Miller diz que “a psicanálise faz matema onde o místico encontra um objeto de fascinação” (1996, p.76), apontando que o esforço de matematização dessa experiência, efetivamente não-toda matematizável, destaca as relações em causa entre os termos que participam da experiência analítica, defendendo que, desde que se renuncia a esse esforço, restringe-se a uma prática imaginariamente autônoma e à fascinação do indizível. Finalmente, Miller (1996) defende que a topologia não pode ser tomada à parte do ensino, como disciplina independente; seria vão o esforço, ela só tem utilidade imersa ali.

*Cartel: Topologia e Clínica (Apresentado na Jornada de Carteis da EBP-SP, 2024).

[1] MILLER, J-A. (1996) A topologia no ensino de Lacan. In: MILLER, J-A. Matemas I. Rio de Janeiro: Jorge Zahar Ed., p.73-89.
[2] LACAN, J. (2003 [1953]). Discurso de Roma. In: LACAN, J. Outros Escritos. Rio de Janeiro: Jorge Zahar, p.139-172.
[3] LACAN, J. (2003[1972]).
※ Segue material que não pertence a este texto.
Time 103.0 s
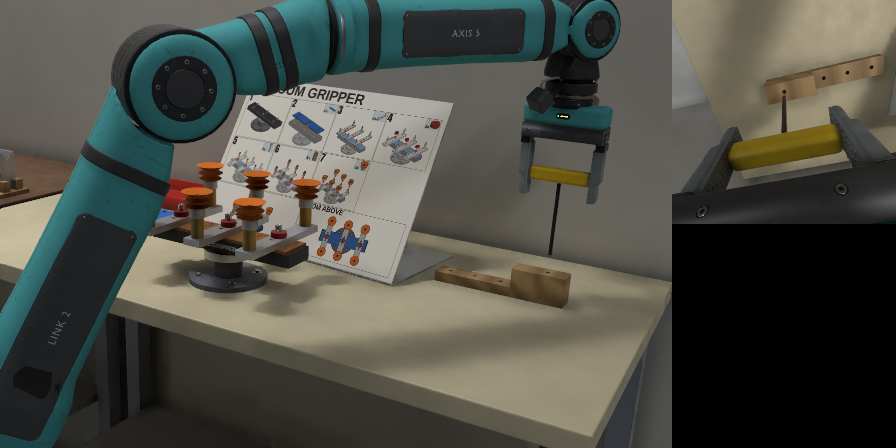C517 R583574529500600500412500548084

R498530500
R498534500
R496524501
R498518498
O aturdito. In: LACAN, J. Outros Escritos. Rio de Janeiro: Jorge Zahar, p. 448-497.
[4] MILLER, J-A. (1998 [1966]) Quadro comentado das representações gráficas. In: LACAN, J. Escritos. Rio de Janeiro: Jorge Zahar, p. 917.

REFERÊNCIAS:
FREUD, S. Obras completas, volume 11: Totem e tabu, contribuição à história do movimento psicanalítico e outros textos. Trad. Paulo C. Souza. 1a. ed. São Paulo: Companhia das Letras.
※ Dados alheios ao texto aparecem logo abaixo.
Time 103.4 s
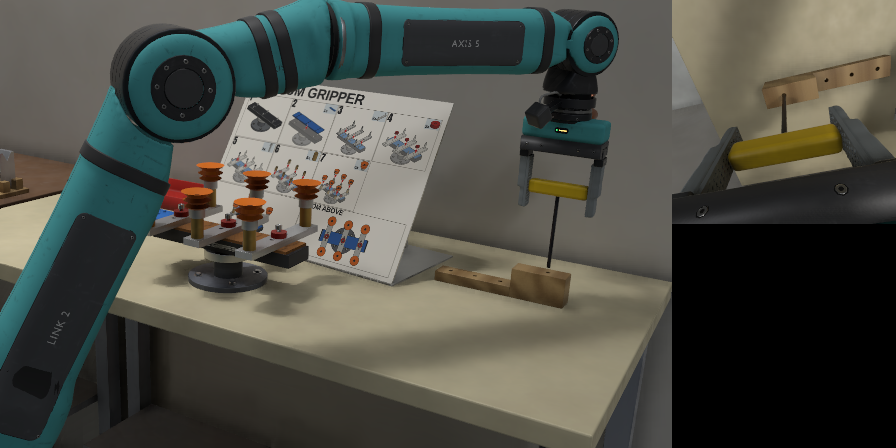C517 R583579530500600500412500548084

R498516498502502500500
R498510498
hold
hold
LACAN, J. Discurso de Roma. In: LACAN, J. Outros Escritos. Rio de Janeiro: Jorge Zahar.
LACAN, J. (2003[1972]). O aturdito. In: LACAN,J. Outros Escritos. Rio de Janeiro: Jorge Zahar.
MILLER, J-A. A topologia no ensino de Lacan. In: MILLER, J-A. Matemas I. Rio de Janeiro: Jorge Zahar Ed., 1996.
MILLER, J-A. Quadro comentado das representações gráficas. in: LACAN,J. Escritos. Rio de Janeiro: Jorge Zahar, 1998.